Who Am I?

The other day while I was reading Harry Potter to my son I got a text from a friend I haven’t spoken to in years. It occurred to me that while my life has been a linear series of adventures and experiences to me, to my son, I am an entity that began seven years ago, with his birth. He asked who I was writing to, indignant that I was wasting time that could be spent reading Harry Potter on someone who, for him, was more fictional than Harry.

I saw clearly, for the very first time, that my son doesn’t really know me. That there is a whole person he may never know in me. He’s never met or even heard about the friend with whom I was texting—a friend I’ve known since I was barely older than my son is now. And in an Inception-esque moment I realized that I don’t know my own mother either. Or she hers. And on and on it goes.

Growing up not knowing my biological father, I was always interested in genealogy. So finally, I decided to order a DNA analysis to get some answers to questions I’ve long held. I’d highly recommend it to anyone interested in their genetic history, by the way.

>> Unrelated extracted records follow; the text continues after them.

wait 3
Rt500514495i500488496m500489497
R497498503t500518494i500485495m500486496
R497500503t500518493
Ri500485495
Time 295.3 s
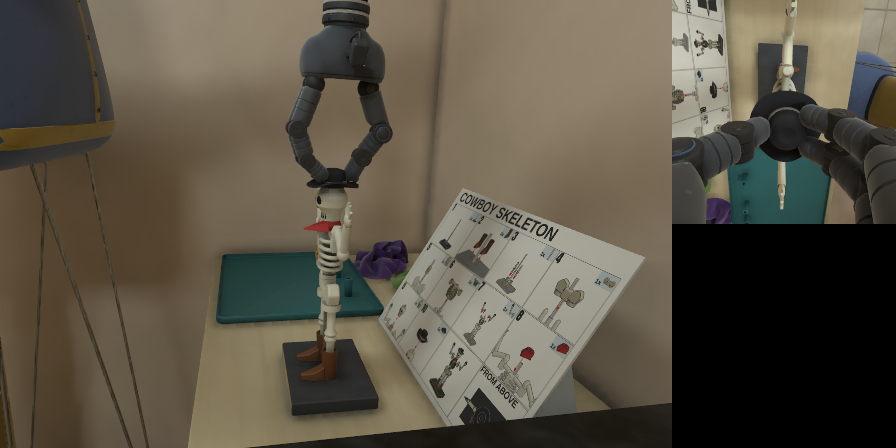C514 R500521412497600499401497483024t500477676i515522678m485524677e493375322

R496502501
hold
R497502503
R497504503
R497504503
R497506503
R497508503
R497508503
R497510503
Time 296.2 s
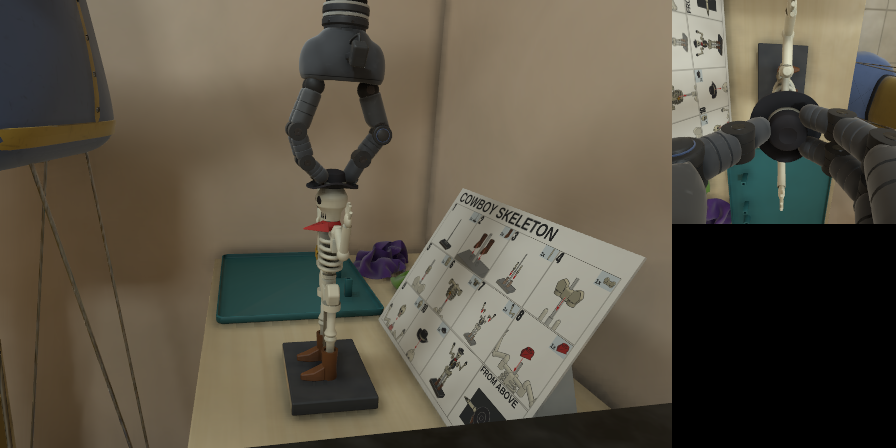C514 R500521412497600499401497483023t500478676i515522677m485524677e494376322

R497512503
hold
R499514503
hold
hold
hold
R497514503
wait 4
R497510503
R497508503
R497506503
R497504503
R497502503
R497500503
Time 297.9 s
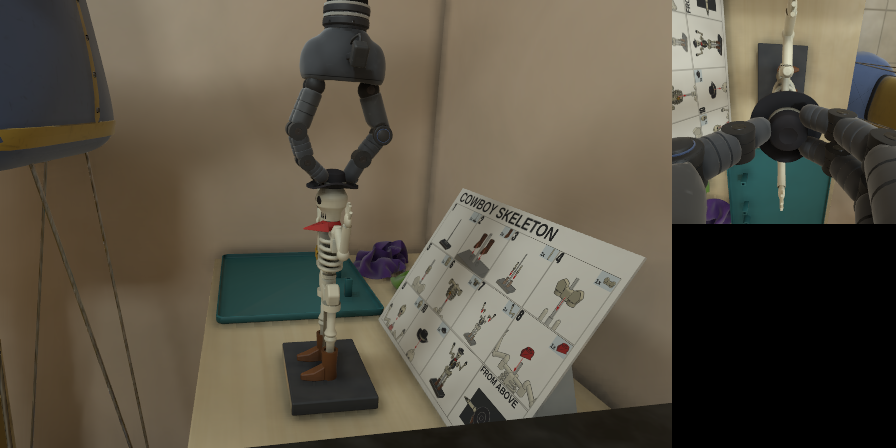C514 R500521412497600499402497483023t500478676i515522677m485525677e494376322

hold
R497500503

As someone who loves empirical facts and getting as close to the truth as possible I was especially partial to this scientific method that doesn’t require parsing out fact from fiction in a relative’s colorful recounting of their own personal history. And the results didn’t disappoint. But as I went through them again, I found myself wanting to know more.

I wanted to know who these ancestors of mine were. Why did they migrate to Northern Europe? What spurred them to come to America? Why California? Were they motivated by geopolitics? Religion? Escape? Hope? Adventure? Love?

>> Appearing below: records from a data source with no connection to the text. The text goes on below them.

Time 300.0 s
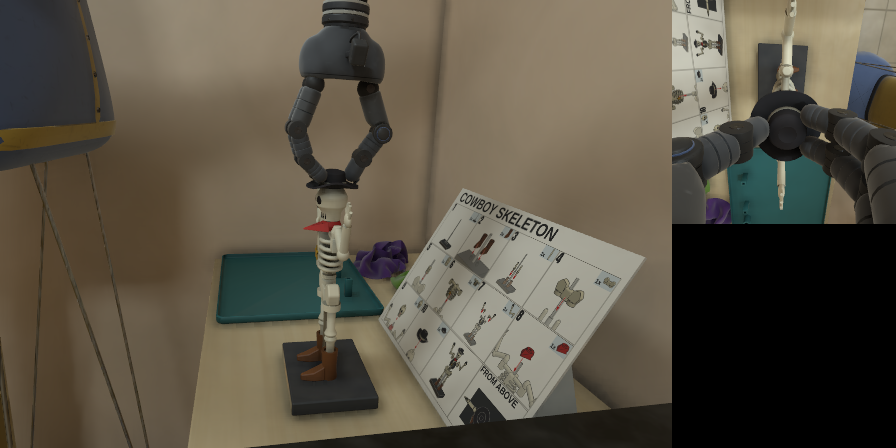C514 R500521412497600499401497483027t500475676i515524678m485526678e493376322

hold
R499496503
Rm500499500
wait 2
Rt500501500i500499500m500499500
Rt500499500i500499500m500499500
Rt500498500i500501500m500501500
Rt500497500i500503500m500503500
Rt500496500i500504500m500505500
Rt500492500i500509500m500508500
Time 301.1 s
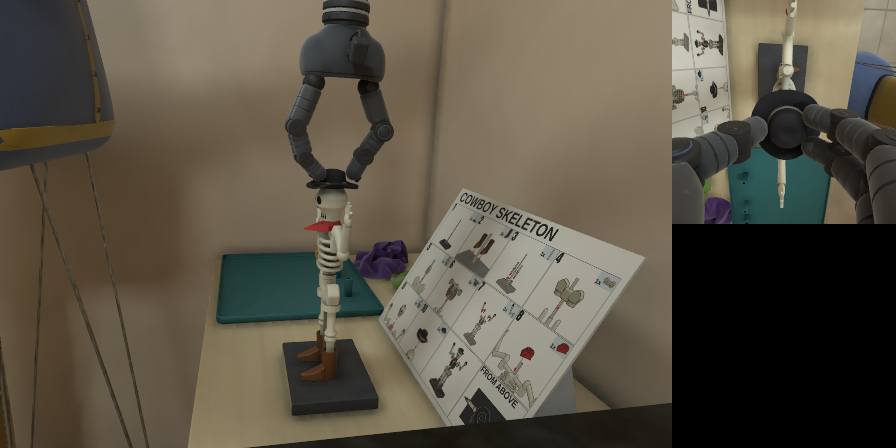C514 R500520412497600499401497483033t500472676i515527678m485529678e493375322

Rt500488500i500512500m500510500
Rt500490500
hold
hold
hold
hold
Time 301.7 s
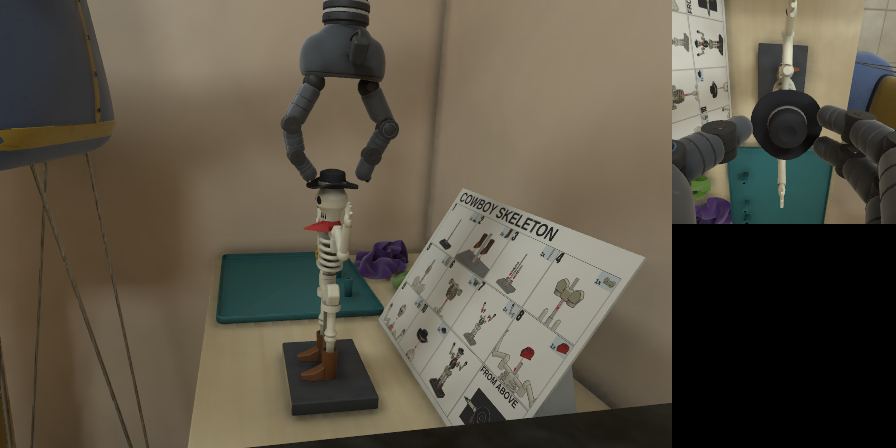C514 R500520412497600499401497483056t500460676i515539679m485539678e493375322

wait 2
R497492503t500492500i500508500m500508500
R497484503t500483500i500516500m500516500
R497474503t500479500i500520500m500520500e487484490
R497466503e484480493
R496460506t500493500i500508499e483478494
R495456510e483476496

The test told me I was likely to have wavy to curly blonde hair, blue eyes and light skin. It said I preferred sweet flavors to salty ones and had muscles more equipped for sprinting than long distance running. It was right on all counts.

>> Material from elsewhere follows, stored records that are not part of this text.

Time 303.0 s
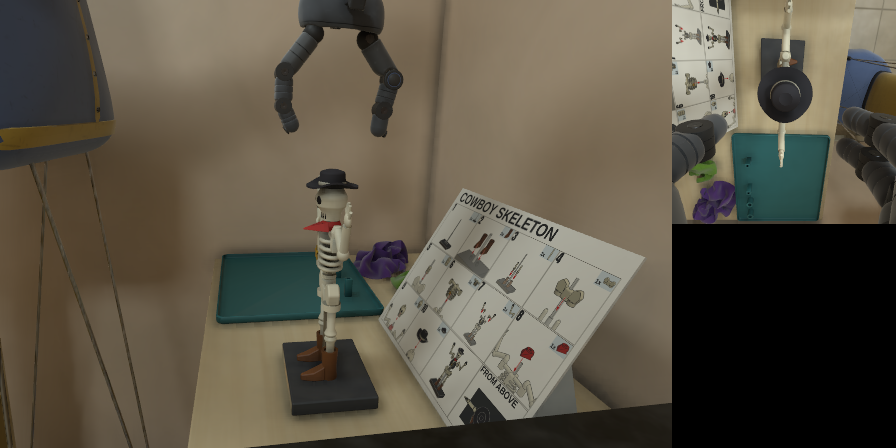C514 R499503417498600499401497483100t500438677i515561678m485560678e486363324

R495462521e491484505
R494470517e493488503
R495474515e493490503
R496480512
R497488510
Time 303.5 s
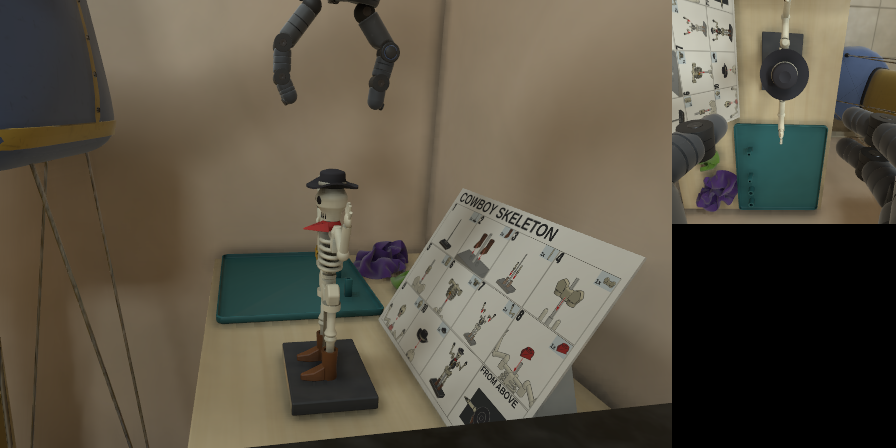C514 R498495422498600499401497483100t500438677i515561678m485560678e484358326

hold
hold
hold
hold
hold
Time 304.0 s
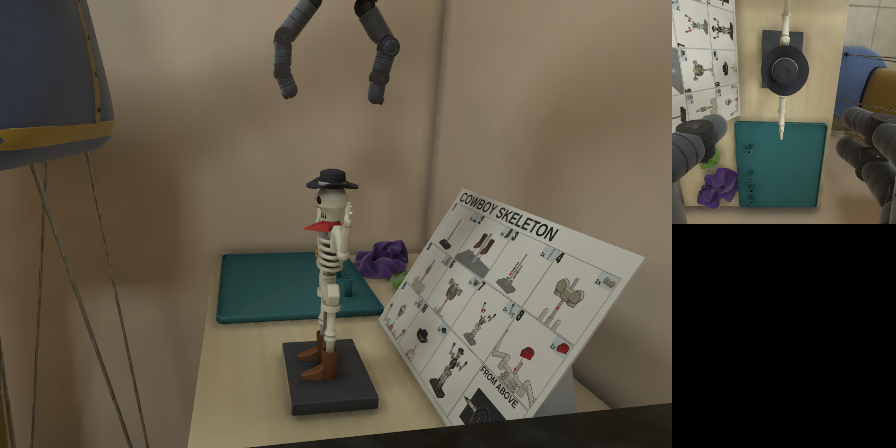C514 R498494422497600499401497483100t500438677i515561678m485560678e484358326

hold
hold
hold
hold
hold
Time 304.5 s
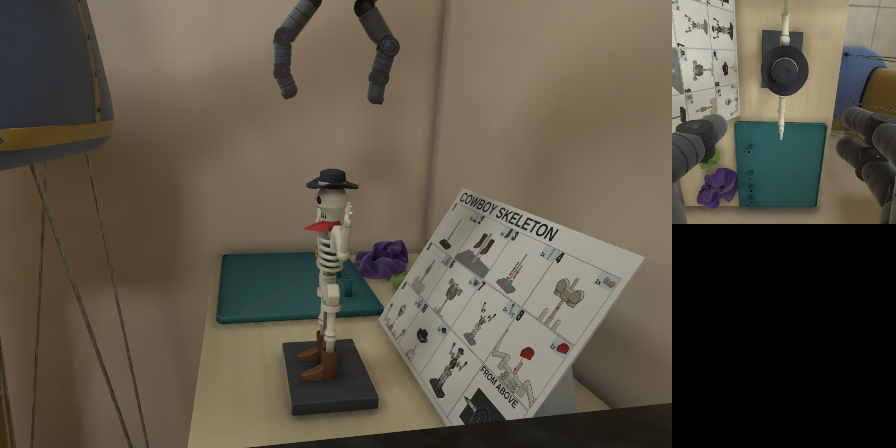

But it couldn’t tell me if I have the same laugh as some long passed ancestor. Or the same spirit, stubbornness, compassion, or desire for adventure. Do my personality traits originate in epigenetic memories stored from their long ago experiences?

Even though I’ve heard many stories about some of my parents, grandparents and great-grandparents, I see now how anecdotal they’ve been. How woefully incomplete.

I was closer to my maternal grandmother than anyone in my life and yet I see so many gaps in my knowledge of who she really was. Like all kids, I was only ever interested in who she was to me. I never asked her what kind of life she’d envisioned for herself when she was a girl. I never asked her about her first love or heartbreak. I never asked if she wondered how her life would have been had she chosen another path.

I know she loved her kids and adored being a grandmother, but I never asked her what she may have done if she hadn’t had kids or gotten married. I never asked how she went from Sunday school teacher to cult member to acupuncturist. Despite some of these transitions taking place within my lifetime I never questioned them. She was simply my grandmother. That’s all I needed to know.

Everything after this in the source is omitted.